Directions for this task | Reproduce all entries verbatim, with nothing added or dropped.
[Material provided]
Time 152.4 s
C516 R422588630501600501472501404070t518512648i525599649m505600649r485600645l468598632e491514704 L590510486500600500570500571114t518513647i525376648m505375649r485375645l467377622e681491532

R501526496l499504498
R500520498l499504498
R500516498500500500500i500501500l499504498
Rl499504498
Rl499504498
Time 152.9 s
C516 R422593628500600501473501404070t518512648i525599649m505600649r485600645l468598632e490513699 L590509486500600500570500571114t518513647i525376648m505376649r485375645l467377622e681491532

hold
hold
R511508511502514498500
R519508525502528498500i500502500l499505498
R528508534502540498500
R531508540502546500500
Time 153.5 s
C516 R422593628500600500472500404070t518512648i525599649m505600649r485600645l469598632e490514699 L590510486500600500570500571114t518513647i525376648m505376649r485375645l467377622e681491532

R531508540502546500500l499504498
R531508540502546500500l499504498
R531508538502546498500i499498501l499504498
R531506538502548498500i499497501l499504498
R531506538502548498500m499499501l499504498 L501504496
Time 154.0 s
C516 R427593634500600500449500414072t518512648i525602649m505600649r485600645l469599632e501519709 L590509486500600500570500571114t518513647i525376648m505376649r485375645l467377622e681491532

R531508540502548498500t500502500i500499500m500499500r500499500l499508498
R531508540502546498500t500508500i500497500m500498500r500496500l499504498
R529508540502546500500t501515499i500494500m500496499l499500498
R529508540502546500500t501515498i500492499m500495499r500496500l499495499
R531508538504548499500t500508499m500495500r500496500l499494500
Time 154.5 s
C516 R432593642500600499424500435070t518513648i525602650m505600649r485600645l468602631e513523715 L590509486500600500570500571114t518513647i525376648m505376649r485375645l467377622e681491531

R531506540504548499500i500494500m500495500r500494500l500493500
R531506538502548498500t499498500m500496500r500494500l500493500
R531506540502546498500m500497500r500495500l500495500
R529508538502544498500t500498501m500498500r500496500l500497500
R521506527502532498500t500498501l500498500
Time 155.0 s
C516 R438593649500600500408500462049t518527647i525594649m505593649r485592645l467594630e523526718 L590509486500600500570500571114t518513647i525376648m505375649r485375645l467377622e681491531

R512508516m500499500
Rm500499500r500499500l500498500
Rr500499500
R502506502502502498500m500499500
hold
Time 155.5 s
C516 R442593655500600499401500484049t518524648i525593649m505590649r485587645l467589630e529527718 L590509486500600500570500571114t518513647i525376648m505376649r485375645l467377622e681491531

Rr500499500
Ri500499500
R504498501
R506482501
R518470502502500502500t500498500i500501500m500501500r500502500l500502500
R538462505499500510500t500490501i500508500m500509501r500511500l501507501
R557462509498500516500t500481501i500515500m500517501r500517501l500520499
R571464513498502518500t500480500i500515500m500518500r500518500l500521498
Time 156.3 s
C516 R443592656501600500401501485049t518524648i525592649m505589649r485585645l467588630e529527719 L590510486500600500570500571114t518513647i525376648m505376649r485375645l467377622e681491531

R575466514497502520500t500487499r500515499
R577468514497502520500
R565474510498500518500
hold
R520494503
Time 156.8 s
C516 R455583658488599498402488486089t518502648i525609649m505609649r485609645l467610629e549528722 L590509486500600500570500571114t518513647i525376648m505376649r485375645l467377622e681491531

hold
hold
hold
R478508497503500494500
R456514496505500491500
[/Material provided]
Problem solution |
Time 152.4 s
C516 R422588630501600501472501404070t518512648i525599649m505600649r485600645l468598632e491514704 L590510486500600500570500571114t518513647i525376648m505375649r485375645l467377622e681491532

R501526496l499504498
R500520498l499504498
R500516498500500500500i500501500l499504498
Rl499504498
Rl499504498
Time 152.9 s
C516 R422593628500600501473501404070t518512648i525599649m505600649r485600645l468598632e490513699 L590509486500600500570500571114t518513647i525376648m505376649r485375645l467377622e681491532

hold
hold
R511508511502514498500
R519508525502528498500i500502500l499505498
R528508534502540498500
R531508540502546500500
Time 153.5 s
C516 R422593628500600500472500404070t518512648i525599649m505600649r485600645l469598632e490514699 L590510486500600500570500571114t518513647i525376648m505376649r485375645l467377622e681491532

R531508540502546500500l499504498
R531508540502546500500l499504498
R531508538502546498500i499498501l499504498
R531506538502548498500i499497501l499504498
R531506538502548498500m499499501l499504498 L501504496
Time 154.0 s
C516 R427593634500600500449500414072t518512648i525602649m505600649r485600645l469599632e501519709 L590509486500600500570500571114t518513647i525376648m505376649r485375645l467377622e681491532

R531508540502548498500t500502500i500499500m500499500r500499500l499508498
R531508540502546498500t500508500i500497500m500498500r500496500l499504498
R529508540502546500500t501515499i500494500m500496499l499500498
R529508540502546500500t501515498i500492499m500495499r500496500l499495499
R531508538504548499500t500508499m500495500r500496500l499494500
Time 154.5 s
C516 R432593642500600499424500435070t518513648i525602650m505600649r485600645l468602631e513523715 L590509486500600500570500571114t518513647i525376648m505376649r485375645l467377622e681491531

R531506540504548499500i500494500m500495500r500494500l500493500
R531506538502548498500t499498500m500496500r500494500l500493500
R531506540502546498500m500497500r500495500l500495500
R529508538502544498500t500498501m500498500r500496500l500497500
R521506527502532498500t500498501l500498500
Time 155.0 s
C516 R438593649500600500408500462049t518527647i525594649m505593649r485592645l467594630e523526718 L590509486500600500570500571114t518513647i525376648m505375649r485375645l467377622e681491531

R512508516m500499500
Rm500499500r500499500l500498500
Rr500499500
R502506502502502498500m500499500
hold
Time 155.5 s
C516 R442593655500600499401500484049t518524648i525593649m505590649r485587645l467589630e529527718 L590509486500600500570500571114t518513647i525376648m505376649r485375645l467377622e681491531

Rr500499500
Ri500499500
R504498501
R506482501
R518470502502500502500t500498500i500501500m500501500r500502500l500502500
R538462505499500510500t500490501i500508500m500509501r500511500l501507501
R557462509498500516500t500481501i500515500m500517501r500517501l500520499
R571464513498502518500t500480500i500515500m500518500r500518500l500521498
Time 156.3 s
C516 R443592656501600500401501485049t518524648i525592649m505589649r485585645l467588630e529527719 L590510486500600500570500571114t518513647i525376648m505376649r485375645l467377622e681491531

R575466514497502520500t500487499r500515499
R577468514497502520500
R565474510498500518500
hold
R520494503
Time 156.8 s
C516 R455583658488599498402488486089t518502648i525609649m505609649r485609645l467610629e549528722 L590509486500600500570500571114t518513647i525376648m505376649r485375645l467377622e681491531

hold
hold
hold
R478508497503500494500
R456514496505500491500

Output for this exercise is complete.